Currently, the International Classification of Sleep Disorders (ICSD-3) lists 6 disorders under the category of circadian rhythm sleep disorders.

CRSDs can be categorized into two groups based on their underlying mechanisms: The first category is composed of disorders where the endogenous oscillator has been altered, known as intrinsic type disorders. The second category consists of disorders in which the external environment and the endogenous circadian clock are misaligned, called extrinsic type CRSDs.

=== Intrinsic ===
- Delayed sleep phase disorder (DSPD): Individuals who have been diagnosed with delayed sleep phase disorder have sleep–wake times that are delayed when compared to normal functioning individuals. People with DSPD typically have very long periods of sleep latency when they attempt to go to sleep during conventional sleeping times. Similarly, they also have trouble waking up at conventional times.
- Advanced sleep phase disorder (ASPD): People with advanced sleep phase disorder exhibit characteristics opposite to those with delayed sleep phase disorder. These individuals have advanced sleep–wake times, so they tend to go to bed and wake up much earlier as compared to normal individuals. ASPD is less common than DSPD, and is most prevalent within older populations.
  - Familial advanced sleep phase syndrome (FASPS) is linked to an autosomal dominant mode of inheritance. It is associated with a missense mutation in human PER2 that replaces serine for glycine at position 662 (S662G).
- Irregular sleep–wake rhythm disorder (ISWRD) is characterized by a normal 24 hour sleeping period.

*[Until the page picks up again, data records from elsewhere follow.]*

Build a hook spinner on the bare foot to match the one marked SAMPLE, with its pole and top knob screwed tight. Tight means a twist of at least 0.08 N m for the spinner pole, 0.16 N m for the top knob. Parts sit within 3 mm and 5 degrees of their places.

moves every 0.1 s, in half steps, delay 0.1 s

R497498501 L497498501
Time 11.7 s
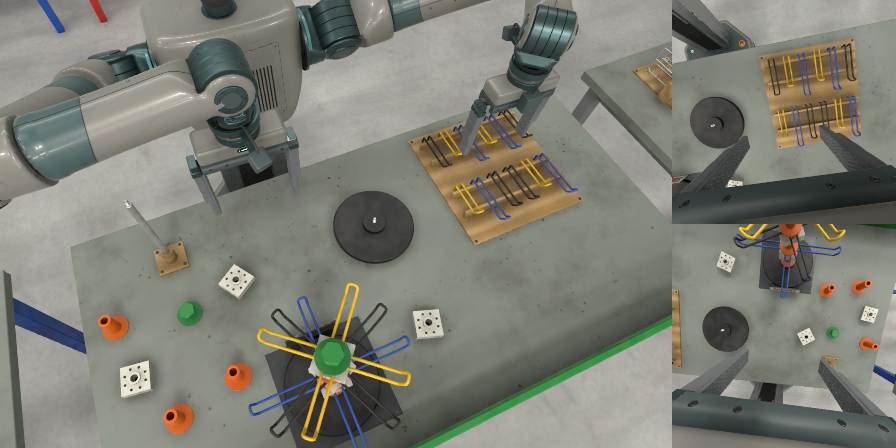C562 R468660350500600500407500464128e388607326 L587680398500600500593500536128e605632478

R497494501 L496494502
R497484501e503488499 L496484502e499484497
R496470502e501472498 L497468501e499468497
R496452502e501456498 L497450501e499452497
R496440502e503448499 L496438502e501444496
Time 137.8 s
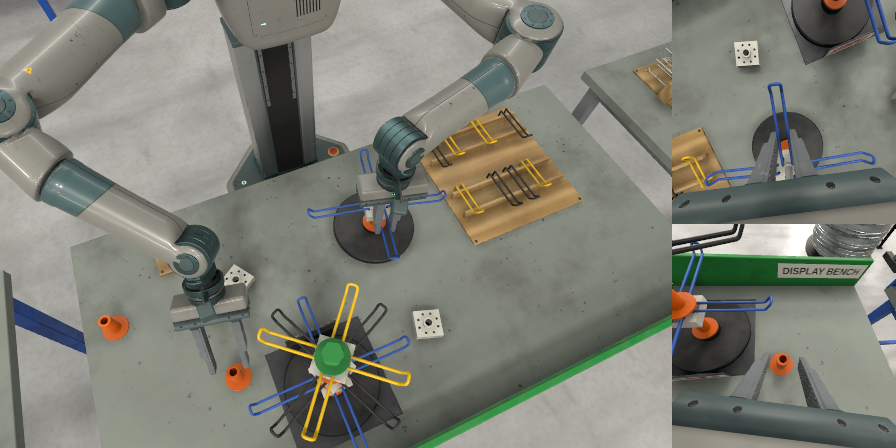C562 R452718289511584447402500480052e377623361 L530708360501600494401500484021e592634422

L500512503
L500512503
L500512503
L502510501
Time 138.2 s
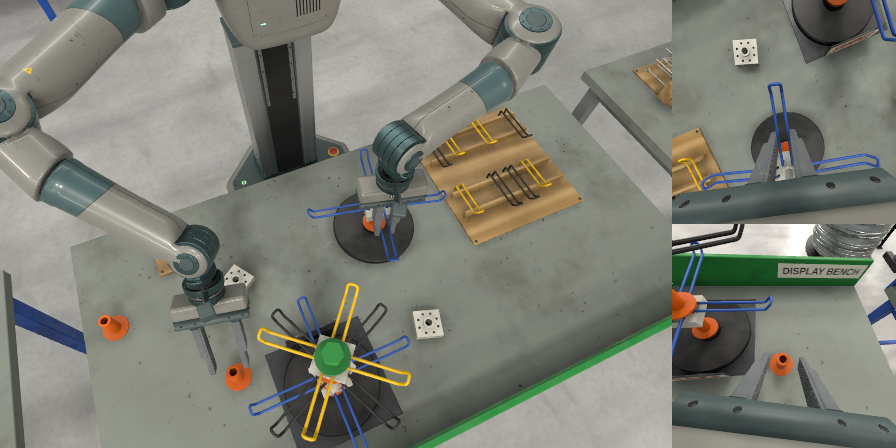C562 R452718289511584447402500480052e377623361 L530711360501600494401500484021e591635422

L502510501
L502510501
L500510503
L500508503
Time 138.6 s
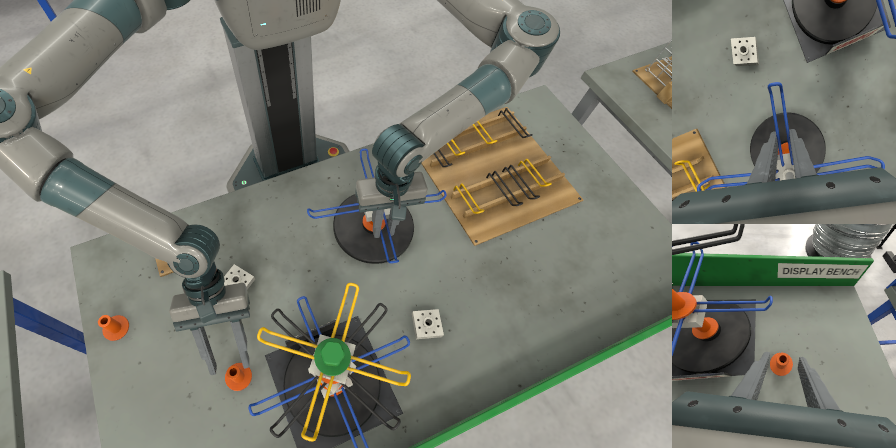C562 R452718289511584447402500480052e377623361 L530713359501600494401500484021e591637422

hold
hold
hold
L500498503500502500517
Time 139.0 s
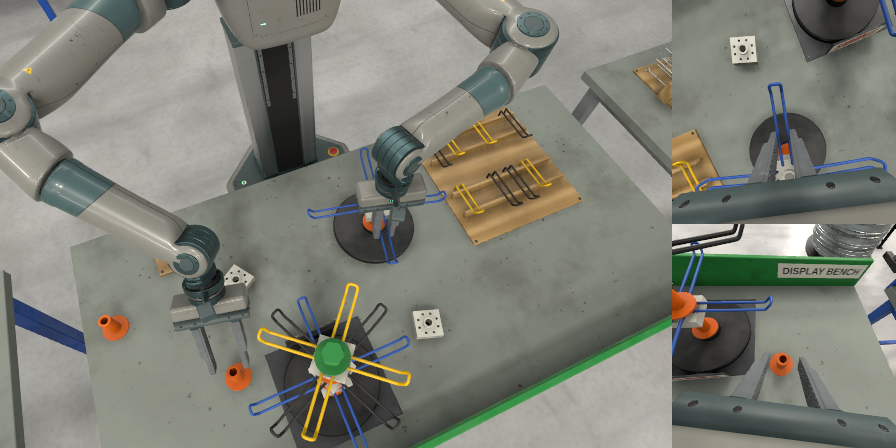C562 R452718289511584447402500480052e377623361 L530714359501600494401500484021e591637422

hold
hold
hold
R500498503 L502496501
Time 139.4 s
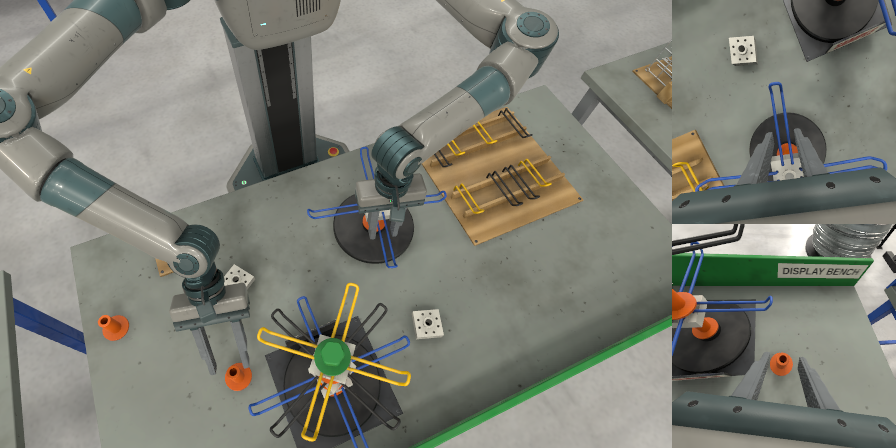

However, individuals with this disorder experience fragmented and highly disorganized sleep that can manifest in the form of waking frequently during the night and taking naps during the day, yet still maintaining sufficient total time asleep. People with ISWRD often experience a range of symptoms from insomnia to excessive daytime sleepiness.
- Non-24-hour sleep–wake disorder (N24SWD): Most common in individuals that are blind and unable to detect light, is characterized by chronic patterns of sleep/wake cycles that are not entrained to the 24 hour light–dark environmental cycle. As a result of this, individuals with this disorder will usually experience a gradual yet predictable delay of sleep onset and waking times. Patients with DSPD may develop this disorder if their condition is untreated.

=== Extrinsic ===
- Shift work sleep disorder (SWSD): Approximately 9% of Americans who work night or irregular work shifts are believed to experience shift work sleep disorder. Night shift work directly opposes the environmental cues that entrain our biological clock, so this disorder arises when an individual's clock is unable to adjust to the socially imposed work schedule. Shift work sleep disorder can lead to severe cases of insomnia as well as excessive daytime sleepiness.
- Jet lag: Jet lag is best characterized by difficulty falling asleep or staying asleep as a result of misalignment between one's internal circadian system and external, or environmental cues. It is typically associated with rapid travel across multiple time zones.

== Alzheimer's disease ==
CRSD has been frequently associated with excessive daytime sleepiness and nighttime insomnia in patients diagnosed with Alzheimer's disease (AD), representing a common characteristic among AD patients as well as a risk factor of progressive functional impairments. On one hand, it has been stated that people with AD have melatonin alteration and high irregularity in their circadian rhythm that lead to a disrupted sleep–wake cycle, probably due to damage on hypothalamic SCN regions typically observed in AD. On the other hand, disturbed sleep and wakefulness states have been related to worsening of an AD patient's cognitive abilities, emotional state and quality of life. Moreover, the abnormal behavioural symptoms of the disease negatively contribute to overwhelming patients' relatives and caregivers as well.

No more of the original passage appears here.